Eu já estava xingando o Detran quando descobri que ele não é mais o responsável pelos exames teóricos e práticos, desde 1998 esse serviço é terceirizado. No site do Detran consta que os exames são aplicados pela Fatec, mas soube que há bem pouco tempo é outra fundação que tem feito esse trabalho, só não consegui descobrir ainda qual.

Depois, algumas dúvidas povoaram minha mente. As taxas que pagamos supostamente ao Detran, na verdade são recolhidas por essas fundações. Peço licença para perguntar, cá entre nós, o que elas fazem com o dinheiro? São R$40,24 pelo exame teórico e R$ 69,90 pelo exame prático, por aluno. Em Porto Alegre, segundo o site do Detran, existem 36 auto-escolas, todas abarrotadas de alunos, cada um deles paga essas taxas obrigatoriamente, calcule, por cima, o valor arrecadado.

O dinheiro não é reinvestido em nada que possamos ver ou nenhum serviço de qualidade que possamos identificar, nem uma área isolada para o exame prático eles são capazes de oferecer, um local fechado onde seja possível fazer baliza sem correr o risco de ser atropelado pelos carros alucinados da vizinhança, com iluminação e segurança suficientes, bancos para que os alunos possam aguardar sentados e protegidos da chuva, do sol forte ou do frio, uma lanchonete para que não morram de sede e fome e onde tenham um sanitário à disposição, ou seja, uma estrutura mínima para que sejam dadas condições decentes e justas de aplicação do exame prático.

Ficamos lá, das três da tarde às sete da noite, esperando em pé, congelando, com sede, fome e vontade de fazer xixi. Por volta das cinco e quarenta, o sol se pôs e ficamos no escuro, com a iluminação ridícula das ruas e inexistente da praça, em um local sabidamente perigoso…deveríamos, em vez de pagar taxa para a FATEC (ou quem quer que seja), receber um adicional de insalubridade.

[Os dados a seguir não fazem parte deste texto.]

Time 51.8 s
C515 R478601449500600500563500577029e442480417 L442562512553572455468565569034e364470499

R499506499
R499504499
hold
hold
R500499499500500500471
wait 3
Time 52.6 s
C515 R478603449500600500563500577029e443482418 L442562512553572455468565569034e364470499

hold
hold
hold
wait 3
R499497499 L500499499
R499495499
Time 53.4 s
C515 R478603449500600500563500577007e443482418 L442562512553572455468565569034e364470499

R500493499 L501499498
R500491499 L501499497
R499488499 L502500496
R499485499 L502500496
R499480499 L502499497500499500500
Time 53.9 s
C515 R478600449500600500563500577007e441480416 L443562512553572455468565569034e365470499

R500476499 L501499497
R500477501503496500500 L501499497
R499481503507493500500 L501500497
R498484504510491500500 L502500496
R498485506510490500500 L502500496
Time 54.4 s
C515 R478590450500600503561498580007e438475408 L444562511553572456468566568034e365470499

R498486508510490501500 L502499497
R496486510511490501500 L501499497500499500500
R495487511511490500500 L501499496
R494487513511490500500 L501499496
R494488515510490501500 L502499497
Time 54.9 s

Às sete da noite, quando saí de lá, ainda havia uma porção de gente para fazer o teste e chegaram “reforços”: um examinador a mais. Pouco depois, os instrutores, preocupados com a segurança dos alunos, resolveram encerrar, eles mesmos, o exame.

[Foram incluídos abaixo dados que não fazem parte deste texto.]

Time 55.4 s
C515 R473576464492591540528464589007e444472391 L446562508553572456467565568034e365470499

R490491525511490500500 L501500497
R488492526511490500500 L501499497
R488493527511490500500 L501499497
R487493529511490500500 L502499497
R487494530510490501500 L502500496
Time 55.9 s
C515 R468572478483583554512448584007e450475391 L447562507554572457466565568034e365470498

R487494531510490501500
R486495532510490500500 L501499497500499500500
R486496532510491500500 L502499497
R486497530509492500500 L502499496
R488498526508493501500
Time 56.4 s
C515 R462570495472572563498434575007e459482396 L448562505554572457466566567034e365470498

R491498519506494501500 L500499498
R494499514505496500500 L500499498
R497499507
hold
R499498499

Esperamos que na próxima quarta a tal fundação tenha, pelo menos, a dignidade de marcar o exame para as 13 horas, como costumava ser. E mande no mínimo um examinador para cada carro. É muito fácil trabalhar assim, arrecadam, não investem, não se esforçam, apresentam um trabalho amador, de qualquer jeito, e depois, o órgão que contratou o serviço é que recebe os xingamentos. Ao que eu saiba, fundações não visam lucro, auferem lucro, mas não visam…eu acreditaria nisso se cobrassem, pelo parco serviço que oferecem, o que ele realmente vale, uma taxa simbólica de – superfaturemos – cinco Reais. Ainda assim, convenhamos, sobraria dinheiro para investir.